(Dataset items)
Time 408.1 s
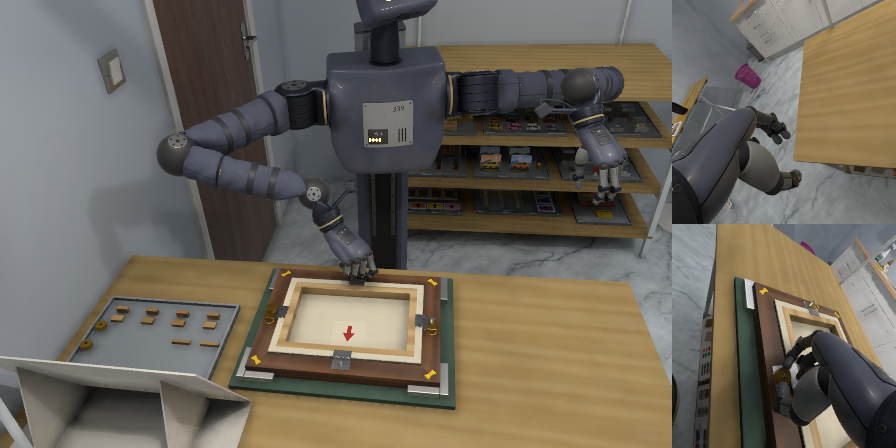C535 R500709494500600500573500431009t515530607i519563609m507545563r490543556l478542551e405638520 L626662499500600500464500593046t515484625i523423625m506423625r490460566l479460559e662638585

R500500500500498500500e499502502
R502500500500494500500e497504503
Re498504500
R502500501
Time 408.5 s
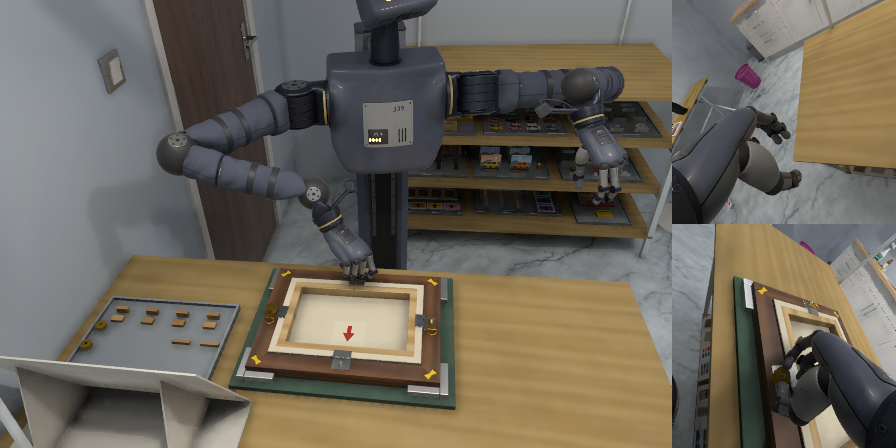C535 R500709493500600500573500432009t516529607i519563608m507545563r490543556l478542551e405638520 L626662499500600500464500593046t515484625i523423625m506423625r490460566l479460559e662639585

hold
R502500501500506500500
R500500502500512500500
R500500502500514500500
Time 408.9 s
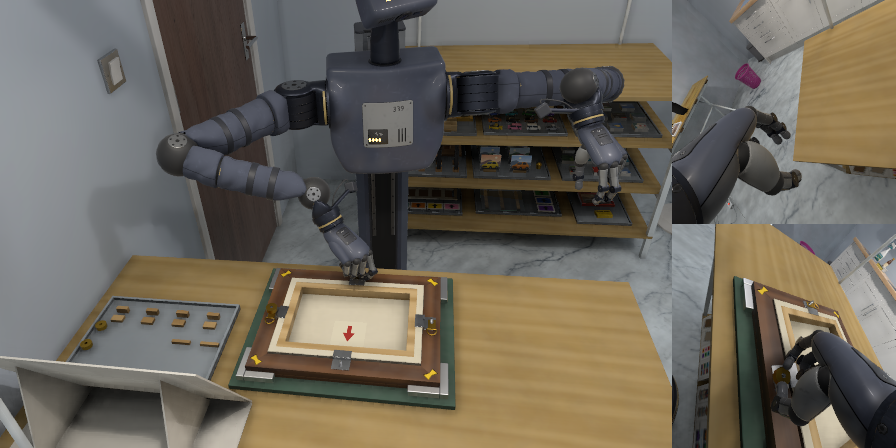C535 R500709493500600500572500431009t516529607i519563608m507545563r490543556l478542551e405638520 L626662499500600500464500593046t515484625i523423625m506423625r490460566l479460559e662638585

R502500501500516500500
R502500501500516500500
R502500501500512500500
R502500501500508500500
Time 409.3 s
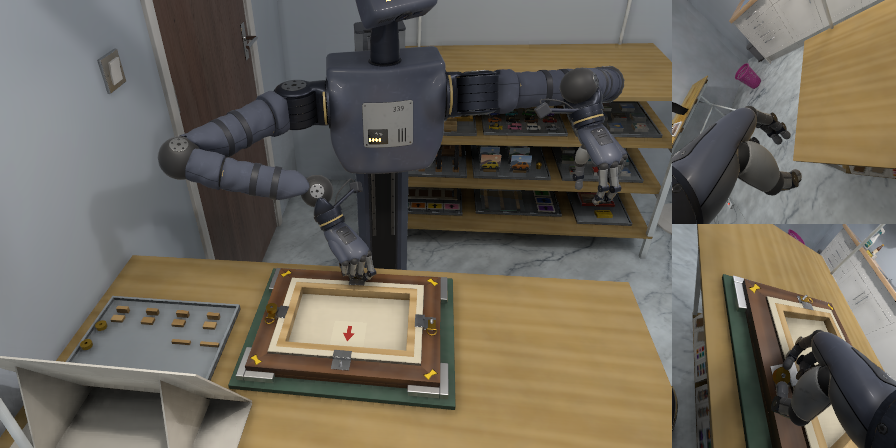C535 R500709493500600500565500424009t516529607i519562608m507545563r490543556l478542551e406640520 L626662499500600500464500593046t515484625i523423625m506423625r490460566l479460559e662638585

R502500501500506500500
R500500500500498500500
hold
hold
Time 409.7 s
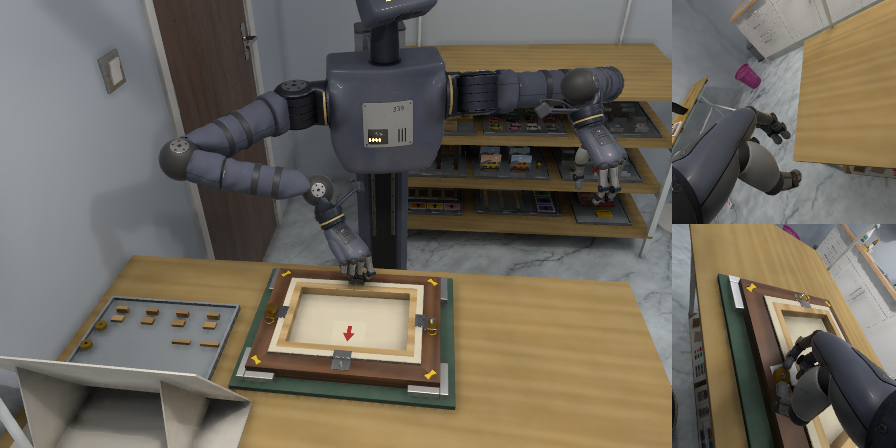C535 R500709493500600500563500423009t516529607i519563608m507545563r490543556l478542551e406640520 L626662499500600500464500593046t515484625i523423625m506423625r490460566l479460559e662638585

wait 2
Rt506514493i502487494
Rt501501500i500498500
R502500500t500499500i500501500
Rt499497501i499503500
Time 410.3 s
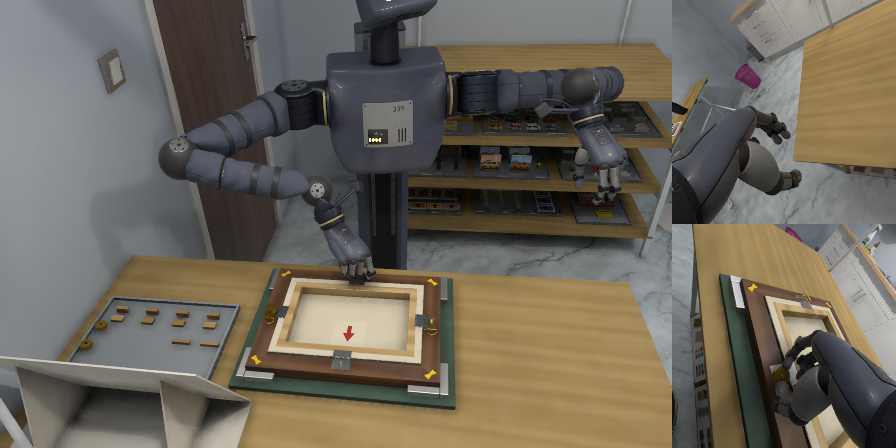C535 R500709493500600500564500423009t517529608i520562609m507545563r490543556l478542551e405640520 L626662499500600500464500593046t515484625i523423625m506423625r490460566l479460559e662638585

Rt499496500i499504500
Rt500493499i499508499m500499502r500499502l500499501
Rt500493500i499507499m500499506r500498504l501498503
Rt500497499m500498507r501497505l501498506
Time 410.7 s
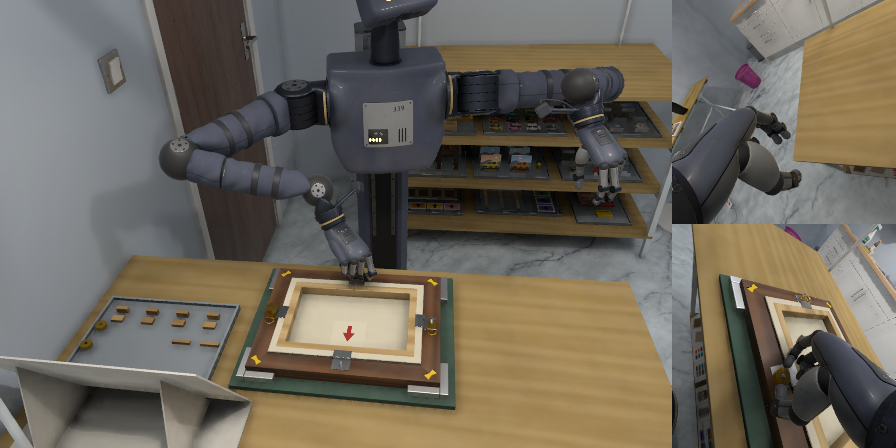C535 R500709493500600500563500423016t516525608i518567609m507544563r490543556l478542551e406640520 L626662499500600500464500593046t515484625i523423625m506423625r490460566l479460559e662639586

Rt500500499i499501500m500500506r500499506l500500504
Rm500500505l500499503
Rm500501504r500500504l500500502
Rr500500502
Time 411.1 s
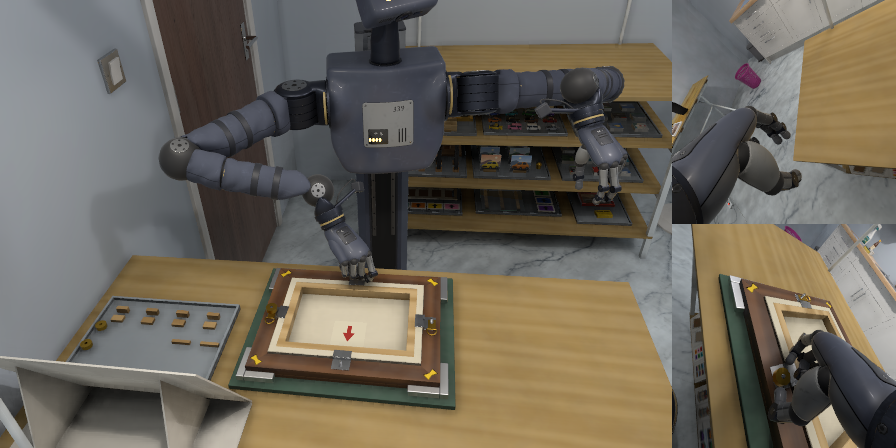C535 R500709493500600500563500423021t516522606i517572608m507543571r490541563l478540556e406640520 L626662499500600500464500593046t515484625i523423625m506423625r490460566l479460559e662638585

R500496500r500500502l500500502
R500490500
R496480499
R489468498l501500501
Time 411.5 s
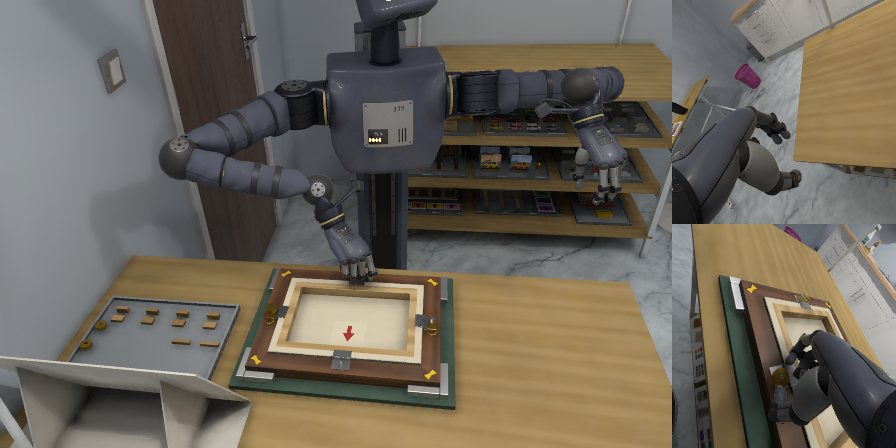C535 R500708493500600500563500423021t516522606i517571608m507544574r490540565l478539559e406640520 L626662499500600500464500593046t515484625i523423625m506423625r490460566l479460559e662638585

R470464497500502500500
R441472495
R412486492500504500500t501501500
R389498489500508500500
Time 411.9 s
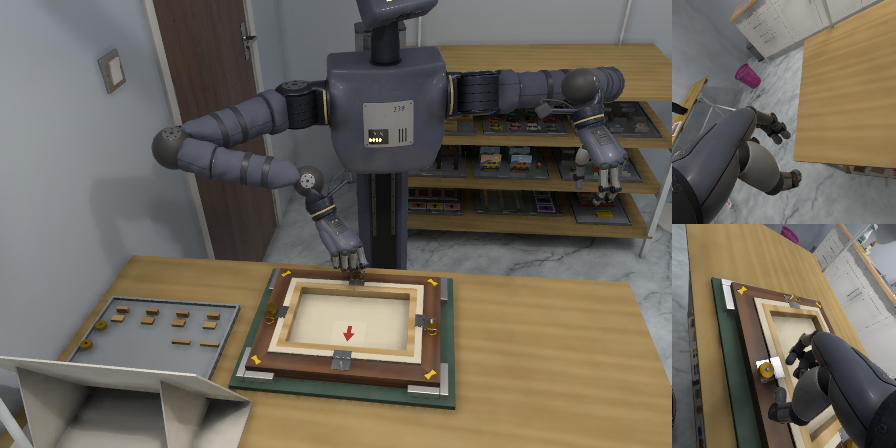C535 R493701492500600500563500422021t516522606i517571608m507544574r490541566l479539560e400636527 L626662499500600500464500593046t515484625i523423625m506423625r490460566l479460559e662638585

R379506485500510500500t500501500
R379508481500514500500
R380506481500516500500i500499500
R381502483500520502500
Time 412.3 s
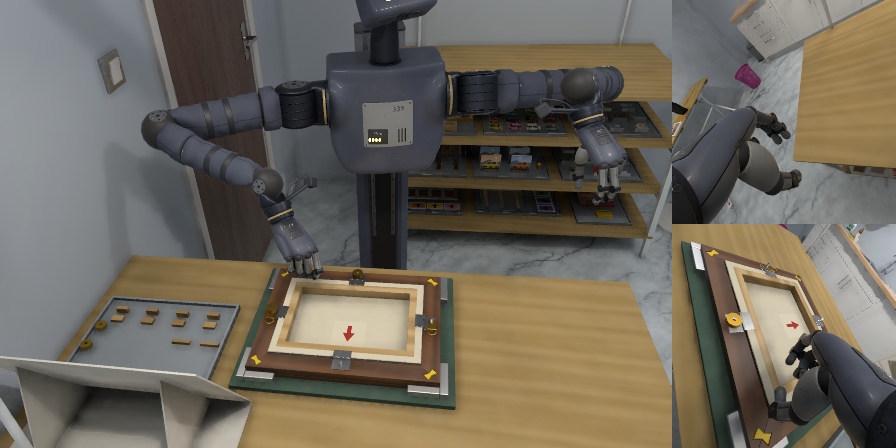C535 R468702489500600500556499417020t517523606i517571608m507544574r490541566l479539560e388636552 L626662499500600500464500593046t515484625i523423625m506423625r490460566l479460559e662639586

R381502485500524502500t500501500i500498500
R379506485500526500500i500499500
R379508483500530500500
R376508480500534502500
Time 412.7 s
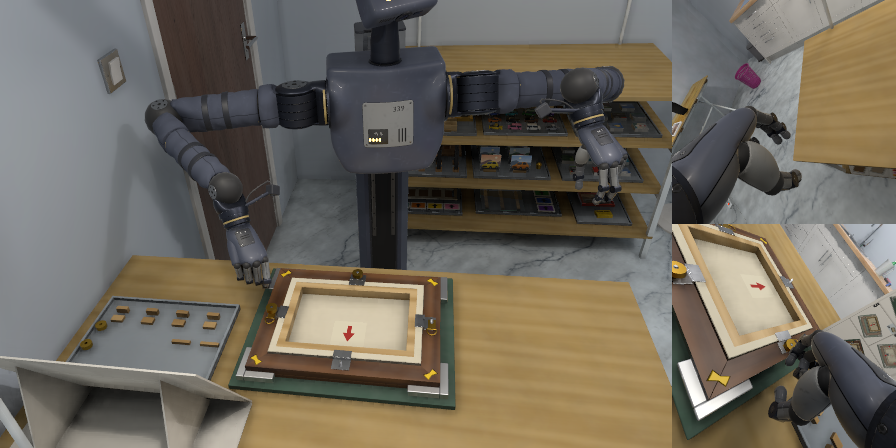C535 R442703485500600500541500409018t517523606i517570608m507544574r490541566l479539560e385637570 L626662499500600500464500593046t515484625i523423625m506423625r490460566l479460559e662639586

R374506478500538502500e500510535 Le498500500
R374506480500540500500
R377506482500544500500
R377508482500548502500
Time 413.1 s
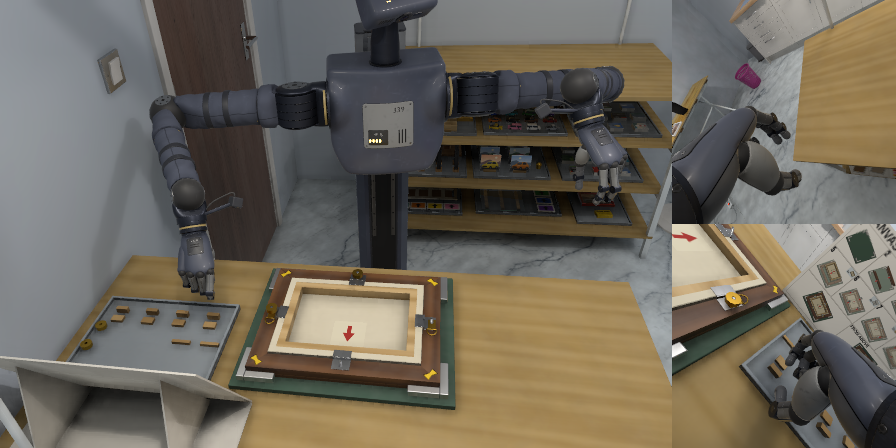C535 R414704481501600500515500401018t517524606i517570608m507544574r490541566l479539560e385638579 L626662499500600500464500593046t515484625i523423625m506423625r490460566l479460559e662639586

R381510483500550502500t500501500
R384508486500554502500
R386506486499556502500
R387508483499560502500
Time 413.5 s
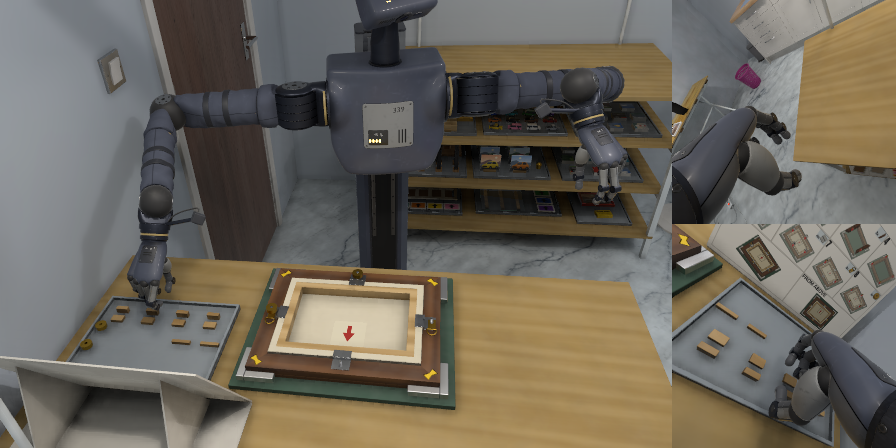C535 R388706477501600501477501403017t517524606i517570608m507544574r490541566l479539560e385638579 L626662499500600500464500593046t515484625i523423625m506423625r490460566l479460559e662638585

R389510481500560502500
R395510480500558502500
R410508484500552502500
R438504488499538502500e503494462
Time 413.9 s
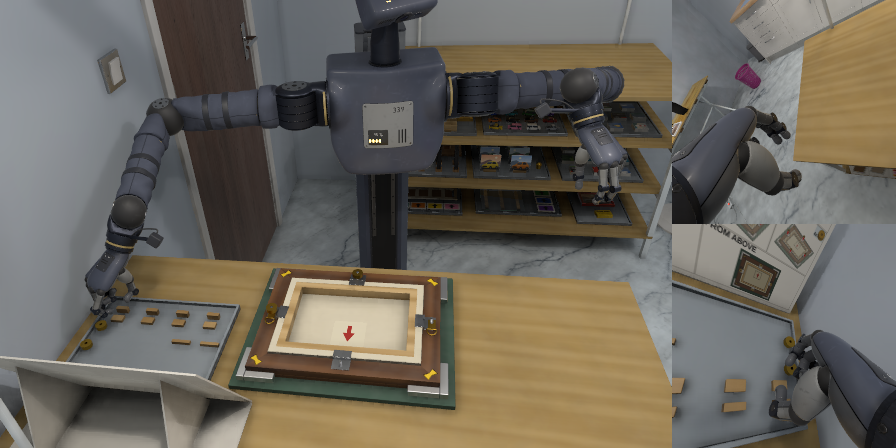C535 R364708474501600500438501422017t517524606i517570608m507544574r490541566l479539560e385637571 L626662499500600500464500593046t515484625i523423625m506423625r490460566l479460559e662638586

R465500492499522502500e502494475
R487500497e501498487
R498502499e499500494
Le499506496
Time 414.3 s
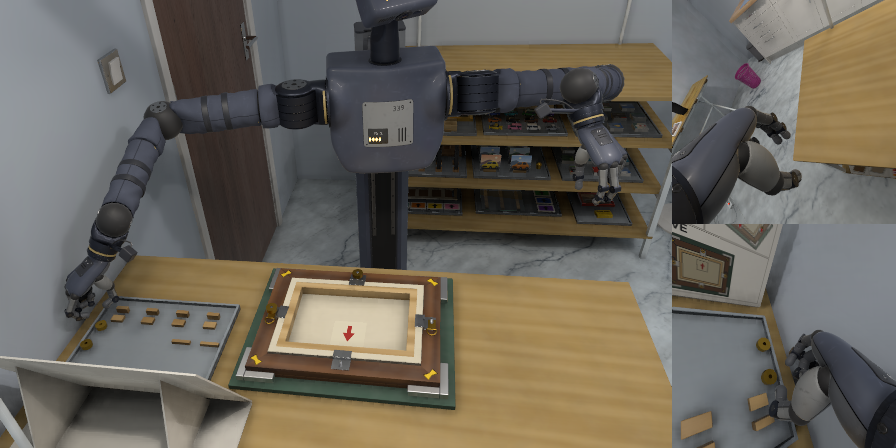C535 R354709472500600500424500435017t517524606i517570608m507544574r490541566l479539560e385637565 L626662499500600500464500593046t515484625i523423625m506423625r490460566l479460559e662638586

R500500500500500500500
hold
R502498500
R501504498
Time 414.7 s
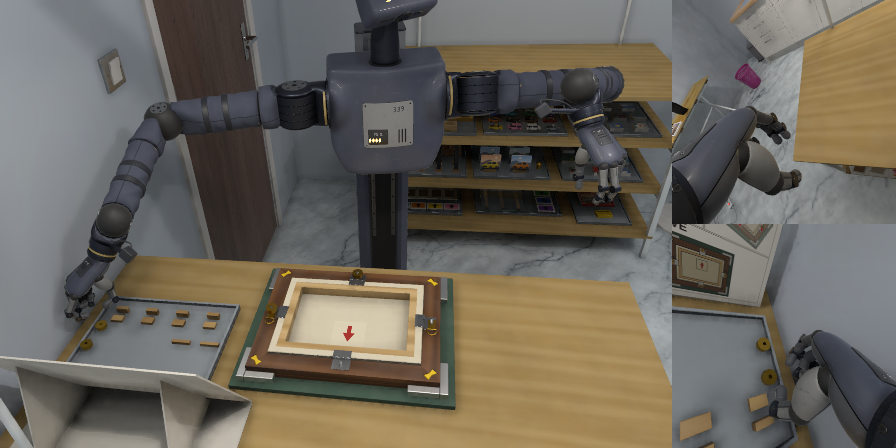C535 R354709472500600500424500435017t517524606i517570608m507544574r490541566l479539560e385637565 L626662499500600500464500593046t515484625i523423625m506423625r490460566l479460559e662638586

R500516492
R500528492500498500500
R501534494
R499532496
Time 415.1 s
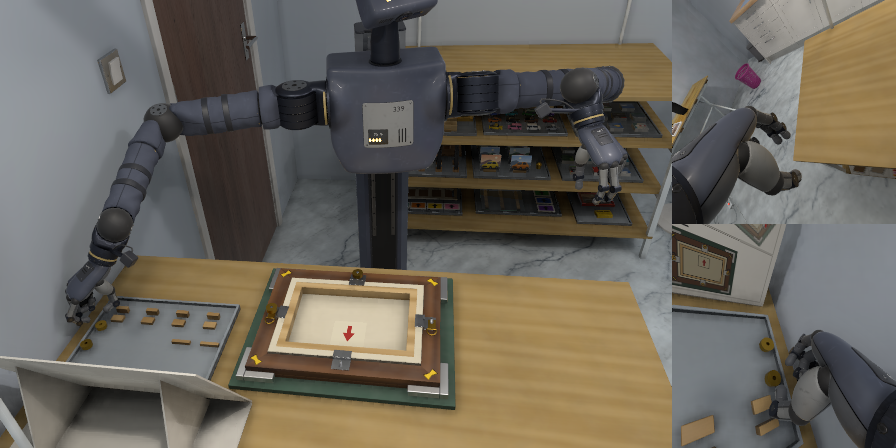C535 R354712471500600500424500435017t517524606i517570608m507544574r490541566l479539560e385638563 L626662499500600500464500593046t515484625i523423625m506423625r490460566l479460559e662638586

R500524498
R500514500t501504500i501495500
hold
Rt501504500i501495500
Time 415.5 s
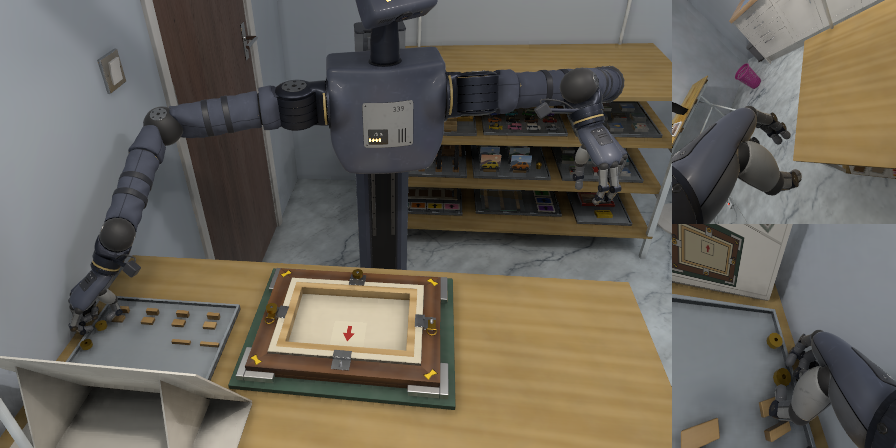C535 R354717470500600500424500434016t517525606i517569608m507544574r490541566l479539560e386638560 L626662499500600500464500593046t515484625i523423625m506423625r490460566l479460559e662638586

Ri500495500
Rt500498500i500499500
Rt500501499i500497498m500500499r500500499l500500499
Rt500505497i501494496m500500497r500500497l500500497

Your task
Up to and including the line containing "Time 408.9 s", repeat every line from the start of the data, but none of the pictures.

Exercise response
Time 408.1 s
C535 R500709494500600500573500431009t515530607i519563609m507545563r490543556l478542551e405638520 L626662499500600500464500593046t515484625i523423625m506423625r490460566l479460559e662638585

R500500500500498500500e499502502
R502500500500494500500e497504503
Re498504500
R502500501
Time 408.5 s
C535 R500709493500600500573500432009t516529607i519563608m507545563r490543556l478542551e405638520 L626662499500600500464500593046t515484625i523423625m506423625r490460566l479460559e662639585

hold
R502500501500506500500
R500500502500512500500
R500500502500514500500
Time 408.9 s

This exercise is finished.